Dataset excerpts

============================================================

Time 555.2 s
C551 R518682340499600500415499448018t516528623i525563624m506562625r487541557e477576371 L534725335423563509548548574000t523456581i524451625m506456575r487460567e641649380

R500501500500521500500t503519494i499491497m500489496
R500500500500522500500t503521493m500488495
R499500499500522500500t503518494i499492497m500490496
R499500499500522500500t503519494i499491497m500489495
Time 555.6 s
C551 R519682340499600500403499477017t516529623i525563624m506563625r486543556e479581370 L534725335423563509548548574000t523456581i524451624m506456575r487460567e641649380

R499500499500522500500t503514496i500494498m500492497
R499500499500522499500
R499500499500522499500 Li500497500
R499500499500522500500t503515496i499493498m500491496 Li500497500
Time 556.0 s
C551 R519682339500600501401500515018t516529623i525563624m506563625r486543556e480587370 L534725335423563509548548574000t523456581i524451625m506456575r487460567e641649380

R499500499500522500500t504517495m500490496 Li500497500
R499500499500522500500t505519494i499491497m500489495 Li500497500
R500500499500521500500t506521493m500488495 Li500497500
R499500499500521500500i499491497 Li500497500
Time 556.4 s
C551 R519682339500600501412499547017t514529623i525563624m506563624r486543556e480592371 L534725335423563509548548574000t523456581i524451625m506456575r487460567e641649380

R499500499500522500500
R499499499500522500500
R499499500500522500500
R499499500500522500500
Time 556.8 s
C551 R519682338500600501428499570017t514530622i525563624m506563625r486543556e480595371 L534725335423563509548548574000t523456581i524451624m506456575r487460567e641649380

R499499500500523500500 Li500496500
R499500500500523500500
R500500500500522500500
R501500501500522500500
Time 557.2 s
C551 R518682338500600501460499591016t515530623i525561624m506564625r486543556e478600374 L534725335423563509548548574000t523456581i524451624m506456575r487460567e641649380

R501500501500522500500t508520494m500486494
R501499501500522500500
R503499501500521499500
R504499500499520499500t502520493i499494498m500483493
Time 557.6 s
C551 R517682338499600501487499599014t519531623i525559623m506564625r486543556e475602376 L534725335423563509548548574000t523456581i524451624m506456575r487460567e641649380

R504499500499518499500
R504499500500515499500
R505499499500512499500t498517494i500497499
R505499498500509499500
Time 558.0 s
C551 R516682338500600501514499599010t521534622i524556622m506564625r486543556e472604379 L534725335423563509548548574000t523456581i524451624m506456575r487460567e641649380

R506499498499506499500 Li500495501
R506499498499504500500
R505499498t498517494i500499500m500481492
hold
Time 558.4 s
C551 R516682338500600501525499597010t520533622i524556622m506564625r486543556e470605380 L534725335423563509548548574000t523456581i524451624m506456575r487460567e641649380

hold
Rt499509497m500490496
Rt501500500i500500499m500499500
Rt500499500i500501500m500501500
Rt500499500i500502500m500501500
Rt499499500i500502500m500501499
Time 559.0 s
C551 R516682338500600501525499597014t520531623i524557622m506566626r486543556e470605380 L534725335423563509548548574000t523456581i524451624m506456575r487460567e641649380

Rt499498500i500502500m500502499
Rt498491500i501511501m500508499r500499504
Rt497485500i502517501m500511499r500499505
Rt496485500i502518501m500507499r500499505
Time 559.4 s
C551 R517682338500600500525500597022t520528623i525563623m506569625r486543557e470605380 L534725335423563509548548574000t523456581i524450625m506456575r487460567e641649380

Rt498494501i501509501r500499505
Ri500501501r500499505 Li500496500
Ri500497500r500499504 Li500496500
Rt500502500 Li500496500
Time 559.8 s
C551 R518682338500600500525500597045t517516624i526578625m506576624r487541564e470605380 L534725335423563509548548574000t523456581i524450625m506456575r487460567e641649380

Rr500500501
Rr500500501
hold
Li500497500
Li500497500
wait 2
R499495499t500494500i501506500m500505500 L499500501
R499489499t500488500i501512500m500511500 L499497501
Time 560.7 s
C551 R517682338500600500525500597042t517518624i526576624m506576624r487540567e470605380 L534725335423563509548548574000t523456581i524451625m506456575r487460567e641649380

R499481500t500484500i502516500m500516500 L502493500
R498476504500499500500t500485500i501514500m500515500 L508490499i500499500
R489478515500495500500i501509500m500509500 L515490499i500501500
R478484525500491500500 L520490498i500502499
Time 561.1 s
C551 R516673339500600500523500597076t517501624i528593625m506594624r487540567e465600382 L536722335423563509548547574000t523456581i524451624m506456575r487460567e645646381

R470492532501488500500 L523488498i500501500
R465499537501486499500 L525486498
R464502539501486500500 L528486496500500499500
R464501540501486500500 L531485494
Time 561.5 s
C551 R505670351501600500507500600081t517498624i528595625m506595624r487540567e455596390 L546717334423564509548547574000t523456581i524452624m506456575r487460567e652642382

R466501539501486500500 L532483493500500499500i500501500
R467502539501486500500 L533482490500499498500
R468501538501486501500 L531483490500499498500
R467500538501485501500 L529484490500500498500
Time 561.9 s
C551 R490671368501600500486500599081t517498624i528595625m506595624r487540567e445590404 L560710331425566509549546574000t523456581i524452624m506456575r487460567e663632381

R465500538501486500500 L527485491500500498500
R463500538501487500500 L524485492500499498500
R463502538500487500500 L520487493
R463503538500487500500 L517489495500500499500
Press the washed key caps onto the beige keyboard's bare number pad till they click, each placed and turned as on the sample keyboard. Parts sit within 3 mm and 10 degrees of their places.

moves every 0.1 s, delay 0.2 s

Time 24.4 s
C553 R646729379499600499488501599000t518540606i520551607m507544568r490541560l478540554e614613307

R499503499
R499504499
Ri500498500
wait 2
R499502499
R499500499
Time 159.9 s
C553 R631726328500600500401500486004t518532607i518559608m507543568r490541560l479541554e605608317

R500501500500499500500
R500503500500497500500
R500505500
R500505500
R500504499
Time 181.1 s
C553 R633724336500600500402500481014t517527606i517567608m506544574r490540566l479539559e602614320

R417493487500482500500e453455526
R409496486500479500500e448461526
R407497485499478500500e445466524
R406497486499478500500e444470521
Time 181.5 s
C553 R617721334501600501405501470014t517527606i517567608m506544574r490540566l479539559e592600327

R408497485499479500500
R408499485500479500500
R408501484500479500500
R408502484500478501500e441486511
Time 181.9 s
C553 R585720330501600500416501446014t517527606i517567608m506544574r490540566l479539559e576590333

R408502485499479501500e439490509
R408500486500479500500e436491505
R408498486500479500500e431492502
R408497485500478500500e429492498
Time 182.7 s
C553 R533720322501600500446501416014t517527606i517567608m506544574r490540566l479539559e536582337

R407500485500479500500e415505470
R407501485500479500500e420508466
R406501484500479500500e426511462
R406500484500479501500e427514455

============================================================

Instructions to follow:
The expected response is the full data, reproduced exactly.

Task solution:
Time 555.2 s
C551 R518682340499600500415499448018t516528623i525563624m506562625r487541557e477576371 L534725335423563509548548574000t523456581i524451625m506456575r487460567e641649380

R500501500500521500500t503519494i499491497m500489496
R500500500500522500500t503521493m500488495
R499500499500522500500t503518494i499492497m500490496
R499500499500522500500t503519494i499491497m500489495
Time 555.6 s
C551 R519682340499600500403499477017t516529623i525563624m506563625r486543556e479581370 L534725335423563509548548574000t523456581i524451624m506456575r487460567e641649380

R499500499500522500500t503514496i500494498m500492497
R499500499500522499500
R499500499500522499500 Li500497500
R499500499500522500500t503515496i499493498m500491496 Li500497500
Time 556.0 s
C551 R519682339500600501401500515018t516529623i525563624m506563625r486543556e480587370 L534725335423563509548548574000t523456581i524451625m506456575r487460567e641649380

R499500499500522500500t504517495m500490496 Li500497500
R499500499500522500500t505519494i499491497m500489495 Li500497500
R500500499500521500500t506521493m500488495 Li500497500
R499500499500521500500i499491497 Li500497500
Time 556.4 s
C551 R519682339500600501412499547017t514529623i525563624m506563624r486543556e480592371 L534725335423563509548548574000t523456581i524451625m506456575r487460567e641649380

R499500499500522500500
R499499499500522500500
R499499500500522500500
R499499500500522500500
Time 556.8 s
C551 R519682338500600501428499570017t514530622i525563624m506563625r486543556e480595371 L534725335423563509548548574000t523456581i524451624m506456575r487460567e641649380

R499499500500523500500 Li500496500
R499500500500523500500
R500500500500522500500
R501500501500522500500
Time 557.2 s
C551 R518682338500600501460499591016t515530623i525561624m506564625r486543556e478600374 L534725335423563509548548574000t523456581i524451624m506456575r487460567e641649380

R501500501500522500500t508520494m500486494
R501499501500522500500
R503499501500521499500
R504499500499520499500t502520493i499494498m500483493
Time 557.6 s
C551 R517682338499600501487499599014t519531623i525559623m506564625r486543556e475602376 L534725335423563509548548574000t523456581i524451624m506456575r487460567e641649380

R504499500499518499500
R504499500500515499500
R505499499500512499500t498517494i500497499
R505499498500509499500
Time 558.0 s
C551 R516682338500600501514499599010t521534622i524556622m506564625r486543556e472604379 L534725335423563509548548574000t523456581i524451624m506456575r487460567e641649380

R506499498499506499500 Li500495501
R506499498499504500500
R505499498t498517494i500499500m500481492
hold
Time 558.4 s
C551 R516682338500600501525499597010t520533622i524556622m506564625r486543556e470605380 L534725335423563509548548574000t523456581i524451624m506456575r487460567e641649380

hold
Rt499509497m500490496
Rt501500500i500500499m500499500
Rt500499500i500501500m500501500
Rt500499500i500502500m500501500
Rt499499500i500502500m500501499
Time 559.0 s
C551 R516682338500600501525499597014t520531623i524557622m506566626r486543556e470605380 L534725335423563509548548574000t523456581i524451624m506456575r487460567e641649380

Rt499498500i500502500m500502499
Rt498491500i501511501m500508499r500499504
Rt497485500i502517501m500511499r500499505
Rt496485500i502518501m500507499r500499505
Time 559.4 s
C551 R517682338500600500525500597022t520528623i525563623m506569625r486543557e470605380 L534725335423563509548548574000t523456581i524450625m506456575r487460567e641649380

Rt498494501i501509501r500499505
Ri500501501r500499505 Li500496500
Ri500497500r500499504 Li500496500
Rt500502500 Li500496500
Time 559.8 s
C551 R518682338500600500525500597045t517516624i526578625m506576624r487541564e470605380 L534725335423563509548548574000t523456581i524450625m506456575r487460567e641649380

Rr500500501
Rr500500501
hold
Li500497500
Li500497500
wait 2
R499495499t500494500i501506500m500505500 L499500501
R499489499t500488500i501512500m500511500 L499497501
Time 560.7 s
C551 R517682338500600500525500597042t517518624i526576624m506576624r487540567e470605380 L534725335423563509548548574000t523456581i524451625m506456575r487460567e641649380

R499481500t500484500i502516500m500516500 L502493500
R498476504500499500500t500485500i501514500m500515500 L508490499i500499500
R489478515500495500500i501509500m500509500 L515490499i500501500
R478484525500491500500 L520490498i500502499
Time 561.1 s
C551 R516673339500600500523500597076t517501624i528593625m506594624r487540567e465600382 L536722335423563509548547574000t523456581i524451624m506456575r487460567e645646381

R470492532501488500500 L523488498i500501500
R465499537501486499500 L525486498
R464502539501486500500 L528486496500500499500
R464501540501486500500 L531485494
Time 561.5 s
C551 R505670351501600500507500600081t517498624i528595625m506595624r487540567e455596390 L546717334423564509548547574000t523456581i524452624m506456575r487460567e652642382

R466501539501486500500 L532483493500500499500i500501500
R467502539501486500500 L533482490500499498500
R468501538501486501500 L531483490500499498500
R467500538501485501500 L529484490500500498500
Time 561.9 s
C551 R490671368501600500486500599081t517498624i528595625m506595624r487540567e445590404 L560710331425566509549546574000t523456581i524452624m506456575r487460567e663632381

R465500538501486500500 L527485491500500498500
R463500538501487500500 L524485492500499498500
R463502538500487500500 L520487493
R463503538500487500500 L517489495500500499500
Press the washed key caps onto the beige keyboard's bare number pad till they click, each placed and turned as on the sample keyboard. Parts sit within 3 mm and 10 degrees of their places.

moves every 0.1 s, delay 0.2 s

Time 24.4 s
C553 R646729379499600499488501599000t518540606i520551607m507544568r490541560l478540554e614613307

R499503499
R499504499
Ri500498500
wait 2
R499502499
R499500499
Time 159.9 s
C553 R631726328500600500401500486004t518532607i518559608m507543568r490541560l479541554e605608317

R500501500500499500500
R500503500500497500500
R500505500
R500505500
R500504499
Time 181.1 s
C553 R633724336500600500402500481014t517527606i517567608m506544574r490540566l479539559e602614320

R417493487500482500500e453455526
R409496486500479500500e448461526
R407497485499478500500e445466524
R406497486499478500500e444470521
Time 181.5 s
C553 R617721334501600501405501470014t517527606i517567608m506544574r490540566l479539559e592600327

R408497485499479500500
R408499485500479500500
R408501484500479500500
R408502484500478501500e441486511
Time 181.9 s
C553 R585720330501600500416501446014t517527606i517567608m506544574r490540566l479539559e576590333

R408502485499479501500e439490509
R408500486500479500500e436491505
R408498486500479500500e431492502
R408497485500478500500e429492498
Time 182.7 s
C553 R533720322501600500446501416014t517527606i517567608m506544574r490540566l479539559e536582337

R407500485500479500500e415505470
R407501485500479500500e420508466
R406501484500479500500e426511462
R406500484500479501500e427514455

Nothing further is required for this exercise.